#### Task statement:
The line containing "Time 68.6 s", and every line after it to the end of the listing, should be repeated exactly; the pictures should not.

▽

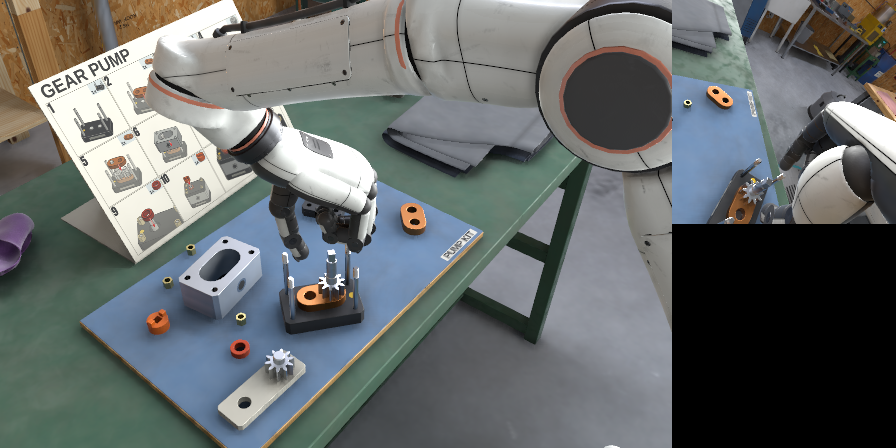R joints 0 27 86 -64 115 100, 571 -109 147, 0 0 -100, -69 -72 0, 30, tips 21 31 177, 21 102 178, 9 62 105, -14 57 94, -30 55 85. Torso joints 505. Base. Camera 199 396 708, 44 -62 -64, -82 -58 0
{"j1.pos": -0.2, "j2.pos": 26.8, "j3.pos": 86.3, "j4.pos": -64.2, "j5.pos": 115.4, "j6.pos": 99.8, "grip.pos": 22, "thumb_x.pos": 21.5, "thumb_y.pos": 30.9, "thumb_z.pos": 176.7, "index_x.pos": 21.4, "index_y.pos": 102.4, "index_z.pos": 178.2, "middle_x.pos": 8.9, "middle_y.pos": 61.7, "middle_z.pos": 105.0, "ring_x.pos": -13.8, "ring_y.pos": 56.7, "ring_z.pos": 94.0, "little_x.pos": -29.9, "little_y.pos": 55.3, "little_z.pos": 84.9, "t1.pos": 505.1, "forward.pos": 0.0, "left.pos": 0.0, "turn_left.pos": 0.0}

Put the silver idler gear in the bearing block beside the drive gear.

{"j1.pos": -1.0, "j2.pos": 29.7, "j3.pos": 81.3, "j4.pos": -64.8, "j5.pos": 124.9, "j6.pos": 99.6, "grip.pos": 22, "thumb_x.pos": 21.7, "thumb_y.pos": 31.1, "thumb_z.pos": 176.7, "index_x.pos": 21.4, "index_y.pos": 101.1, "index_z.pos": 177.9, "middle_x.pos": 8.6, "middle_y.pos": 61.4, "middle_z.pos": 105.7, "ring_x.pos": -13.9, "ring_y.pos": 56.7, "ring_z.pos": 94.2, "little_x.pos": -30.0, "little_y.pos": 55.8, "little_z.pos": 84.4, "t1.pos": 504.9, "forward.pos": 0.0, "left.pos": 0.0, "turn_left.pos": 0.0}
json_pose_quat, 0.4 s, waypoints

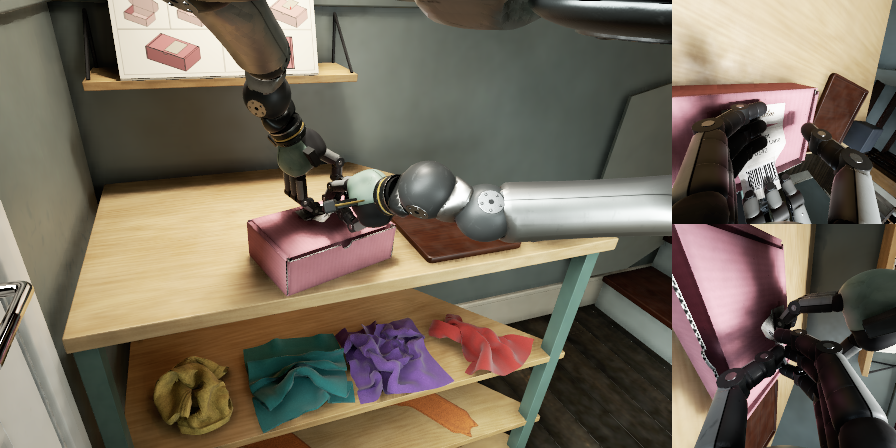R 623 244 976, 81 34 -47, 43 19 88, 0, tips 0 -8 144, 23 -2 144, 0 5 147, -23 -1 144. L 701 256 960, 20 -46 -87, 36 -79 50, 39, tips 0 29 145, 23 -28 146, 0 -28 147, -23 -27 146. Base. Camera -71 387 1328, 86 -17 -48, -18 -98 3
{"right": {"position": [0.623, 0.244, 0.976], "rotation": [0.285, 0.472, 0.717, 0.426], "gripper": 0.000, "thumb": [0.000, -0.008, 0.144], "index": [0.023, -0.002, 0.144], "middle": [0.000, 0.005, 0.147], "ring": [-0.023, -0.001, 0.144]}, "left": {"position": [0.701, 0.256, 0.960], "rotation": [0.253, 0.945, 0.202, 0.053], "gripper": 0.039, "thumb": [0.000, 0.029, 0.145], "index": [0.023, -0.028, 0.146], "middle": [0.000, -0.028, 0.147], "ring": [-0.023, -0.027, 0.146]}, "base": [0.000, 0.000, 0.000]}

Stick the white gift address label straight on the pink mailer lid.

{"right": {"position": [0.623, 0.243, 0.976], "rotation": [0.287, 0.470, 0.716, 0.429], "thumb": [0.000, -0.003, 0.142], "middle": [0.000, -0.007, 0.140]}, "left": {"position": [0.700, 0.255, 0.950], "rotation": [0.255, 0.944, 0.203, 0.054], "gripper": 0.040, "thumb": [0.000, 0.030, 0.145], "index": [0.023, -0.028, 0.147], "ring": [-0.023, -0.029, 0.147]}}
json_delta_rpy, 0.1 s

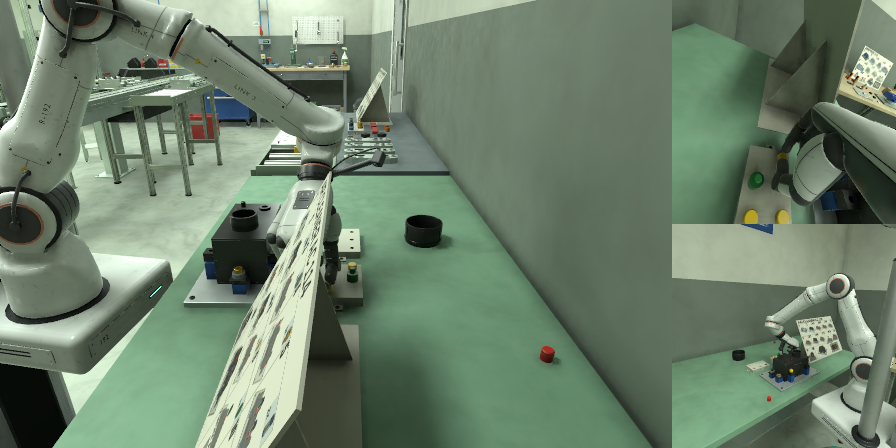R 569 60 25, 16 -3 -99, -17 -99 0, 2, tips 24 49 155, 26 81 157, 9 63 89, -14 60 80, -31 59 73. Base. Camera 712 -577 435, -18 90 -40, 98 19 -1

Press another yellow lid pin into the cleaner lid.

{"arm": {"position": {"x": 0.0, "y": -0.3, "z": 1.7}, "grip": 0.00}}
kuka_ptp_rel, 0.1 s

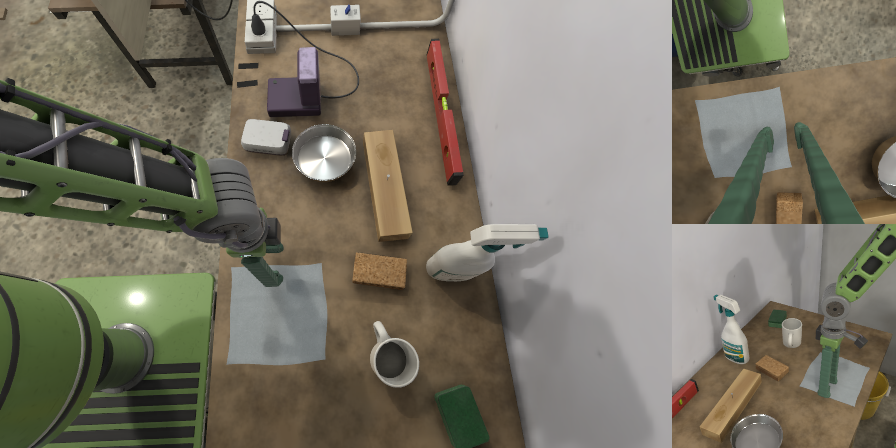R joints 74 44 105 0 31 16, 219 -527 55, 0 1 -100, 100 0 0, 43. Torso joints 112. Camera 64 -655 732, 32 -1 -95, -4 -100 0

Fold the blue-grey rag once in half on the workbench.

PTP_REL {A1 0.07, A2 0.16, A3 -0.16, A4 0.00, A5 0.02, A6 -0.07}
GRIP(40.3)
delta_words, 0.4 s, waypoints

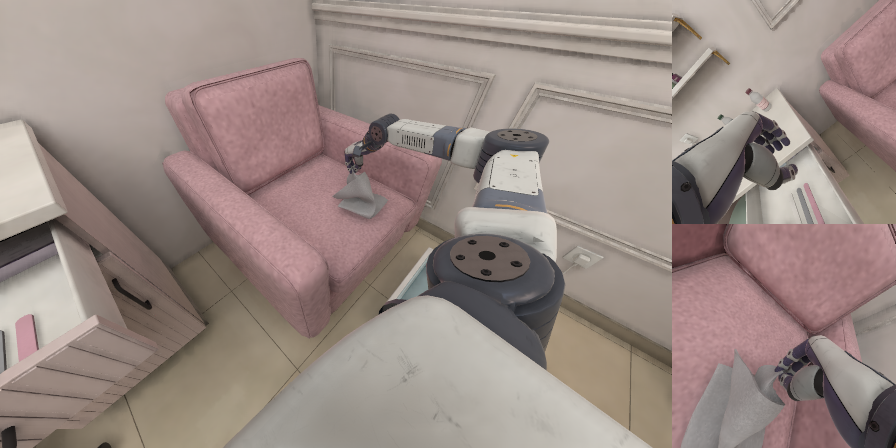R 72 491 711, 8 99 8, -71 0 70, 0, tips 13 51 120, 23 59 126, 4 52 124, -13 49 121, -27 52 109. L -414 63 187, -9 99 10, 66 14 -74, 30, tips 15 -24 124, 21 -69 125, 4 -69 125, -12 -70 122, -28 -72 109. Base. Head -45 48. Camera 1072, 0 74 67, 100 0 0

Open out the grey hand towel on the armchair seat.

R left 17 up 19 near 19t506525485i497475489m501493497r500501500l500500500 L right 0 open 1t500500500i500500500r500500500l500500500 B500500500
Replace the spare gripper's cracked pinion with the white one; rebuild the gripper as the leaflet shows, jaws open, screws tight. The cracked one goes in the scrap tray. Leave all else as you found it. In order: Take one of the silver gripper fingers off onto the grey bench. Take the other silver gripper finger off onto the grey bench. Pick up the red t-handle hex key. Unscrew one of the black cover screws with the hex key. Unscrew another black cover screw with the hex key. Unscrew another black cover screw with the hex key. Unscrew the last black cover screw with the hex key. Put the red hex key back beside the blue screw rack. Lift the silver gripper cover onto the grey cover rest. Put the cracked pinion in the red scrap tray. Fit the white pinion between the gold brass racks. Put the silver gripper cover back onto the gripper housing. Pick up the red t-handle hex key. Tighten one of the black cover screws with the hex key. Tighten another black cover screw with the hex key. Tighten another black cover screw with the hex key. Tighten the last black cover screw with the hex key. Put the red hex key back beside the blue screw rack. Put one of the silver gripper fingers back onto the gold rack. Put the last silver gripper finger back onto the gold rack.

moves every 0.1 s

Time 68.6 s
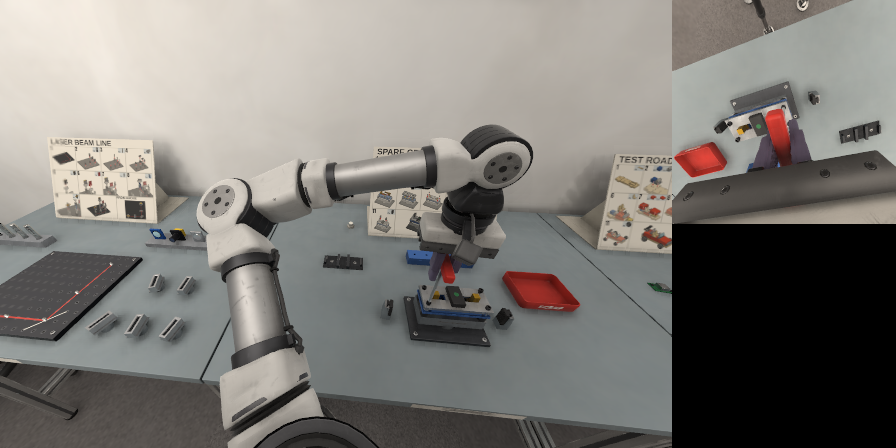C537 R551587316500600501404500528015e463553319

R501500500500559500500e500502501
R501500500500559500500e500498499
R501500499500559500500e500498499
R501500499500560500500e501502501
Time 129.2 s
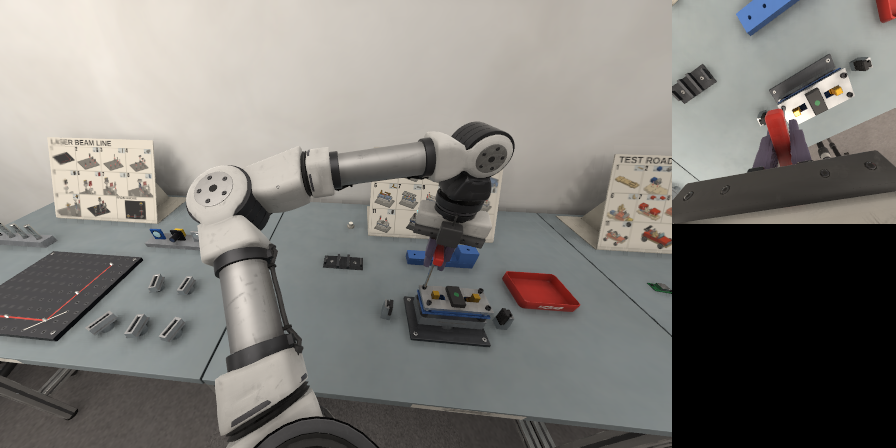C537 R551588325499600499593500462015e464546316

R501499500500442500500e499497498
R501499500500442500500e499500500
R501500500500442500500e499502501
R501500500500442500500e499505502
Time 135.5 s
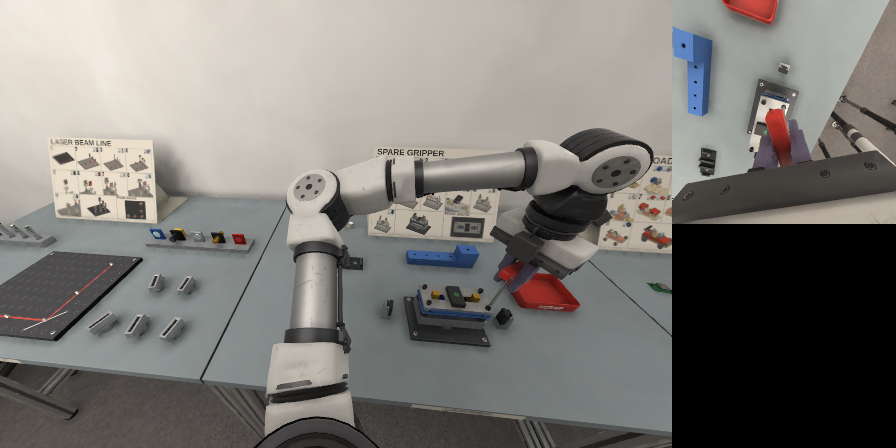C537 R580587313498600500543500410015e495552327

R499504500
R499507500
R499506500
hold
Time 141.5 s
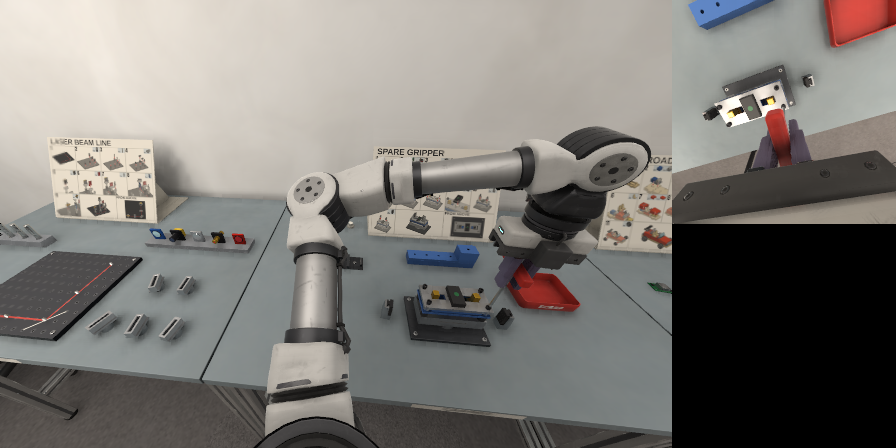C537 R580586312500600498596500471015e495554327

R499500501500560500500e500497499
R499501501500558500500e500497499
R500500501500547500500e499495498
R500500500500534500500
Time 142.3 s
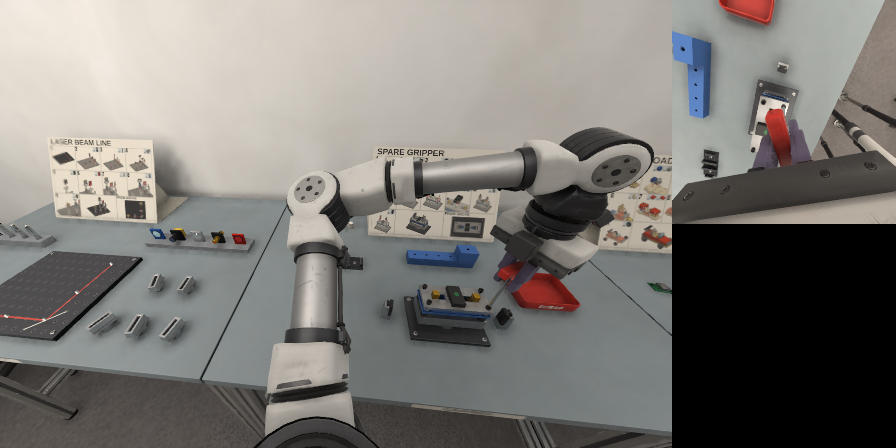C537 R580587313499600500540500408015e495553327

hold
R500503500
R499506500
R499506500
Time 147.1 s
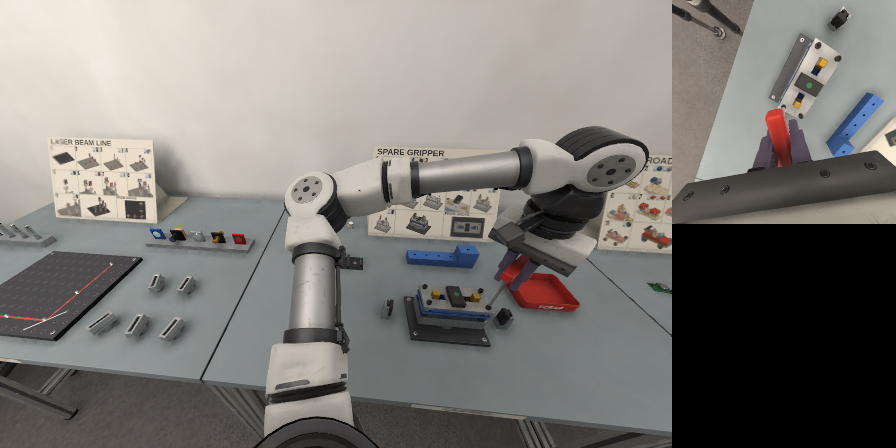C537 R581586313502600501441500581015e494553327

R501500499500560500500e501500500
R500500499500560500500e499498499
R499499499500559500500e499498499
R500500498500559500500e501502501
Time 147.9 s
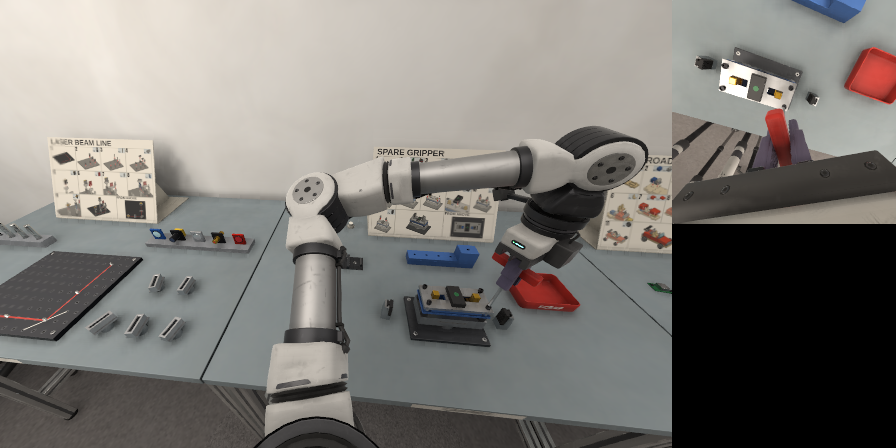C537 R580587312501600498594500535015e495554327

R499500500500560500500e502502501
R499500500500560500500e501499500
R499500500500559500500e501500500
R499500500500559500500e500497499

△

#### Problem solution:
Time 68.6 s
C537 R551587316500600501404500528015e463553319

R501500500500559500500e500502501
R501500500500559500500e500498499
R501500499500559500500e500498499
R501500499500560500500e501502501
Time 129.2 s
C537 R551588325499600499593500462015e464546316

R501499500500442500500e499497498
R501499500500442500500e499500500
R501500500500442500500e499502501
R501500500500442500500e499505502
Time 135.5 s
C537 R580587313498600500543500410015e495552327

R499504500
R499507500
R499506500
hold
Time 141.5 s
C537 R580586312500600498596500471015e495554327

R499500501500560500500e500497499
R499501501500558500500e500497499
R500500501500547500500e499495498
R500500500500534500500
Time 142.3 s
C537 R580587313499600500540500408015e495553327

hold
R500503500
R499506500
R499506500
Time 147.1 s
C537 R581586313502600501441500581015e494553327

R501500499500560500500e501500500
R500500499500560500500e499498499
R499499499500559500500e499498499
R500500498500559500500e501502501
Time 147.9 s
C537 R580587312501600498594500535015e495554327

R499500500500560500500e502502501
R499500500500560500500e501499500
R499500500500559500500e501500500
R499500500500559500500e500497499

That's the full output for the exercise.